No, the machine should do that. Luckily, Neanderthal has just the right function for this!
(iamax (classify!))
7
And this is the kind of answer that we can show our clients! What's on this image? Easy, it's 7!
Can you tell me the main point of this, in one paragraph?
Yes. Clojure programmers typically write functions. Functions are things that take something at the input, compute stuff internally, and return an output, which is hopefully useful downstream. The funcion transforms the input into the output according to the logic that we programmers wrote in code, following some algorithm that we designed for the purpose. Now, sometimes the problem is so convoluted that we don't have the slightest idea how to write that transformation in code, but what we (or someone else) do have is lots of data, and in many such cases we can train a general machinery (neural networks for example) to find out a good enough transformation. Sometimes someone else have already done the hard part by training the network, exporting it to a standard format (ONNX) and gave it to you! Now, you can load it in Clojure and use it as a Clojure function. You don't even need to know how it works internally, but it does the thing that you need, it transforms the input tensors that you have into just the right output tensors. What you do with these outputs is up to you :)
Who is this for?
Do you need to be an AI researcher to find this useful? Absolutely not! This can appeal to any Clojure engineer.
AI researchers try to find novel AI models, or to push their model by 0.1% on an artificial benchmark. Recently, they don't necessarily even do that, some of them found the way to chase funding at crazy evaluations, and catch it. Some of them don't necessarily write code but work with mathematical models trying to figure a way to do some abstract thing. Or, if they are PhD students, they spend endless nights fiddling with Python and PyTorch trying to figure this or that task assigned by their laboratory, or they just try to catch a bit of sleep while a GPU cluster crunches some tiny step in an endless training cycle.
There's nothing wrong with that, but if you're a Clojure programmer, you probably don't have time, opportunity, experience, or even interest to work on that stuff. But, even if you don't want (or can't) understand AI internals, you can still be very creative with the applications. Now there are many, many, published ML models that work, many of them are even exported to ONNX, and quite usable. You don't need to invent a new OpenAI competitor, there are many more mundane problems that can be solved by taking an already existing model and applying it in a niche context, in a domain that you know well. You don't even need to understand exactly what or how the model does what it does, you can treat it as a black-box function that transforms inputs and outputs, and that function just need a bit more care to work than a regular Clojure four-liner that you'd normally write and be proud of.
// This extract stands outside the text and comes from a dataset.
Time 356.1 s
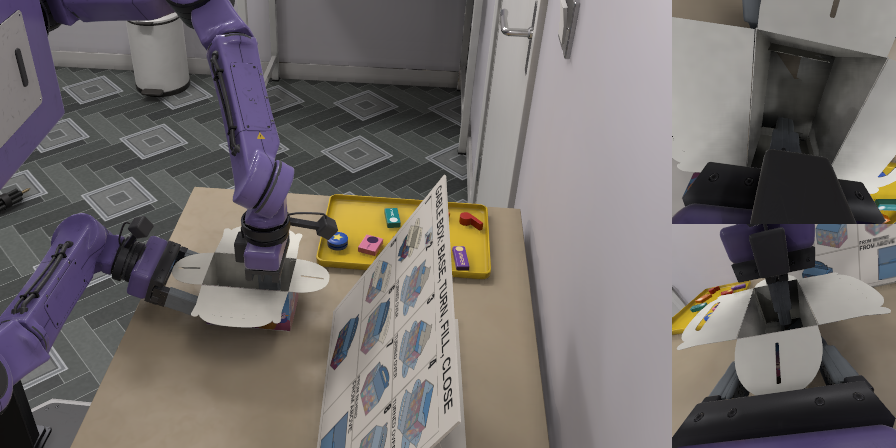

Although (sadly) Clojure has not find its way in the big guns AI arena, Clojure is a very capable capable language and Clojure programmers very knowledgeable people when it comes to integrating stuff into real-world applications! So, here it is, now you don't have to make compromises; you can got to Hugging Face, or some other AI related community, find ONNX models that other people already prepared, and join the AI fun, directly from Clojure.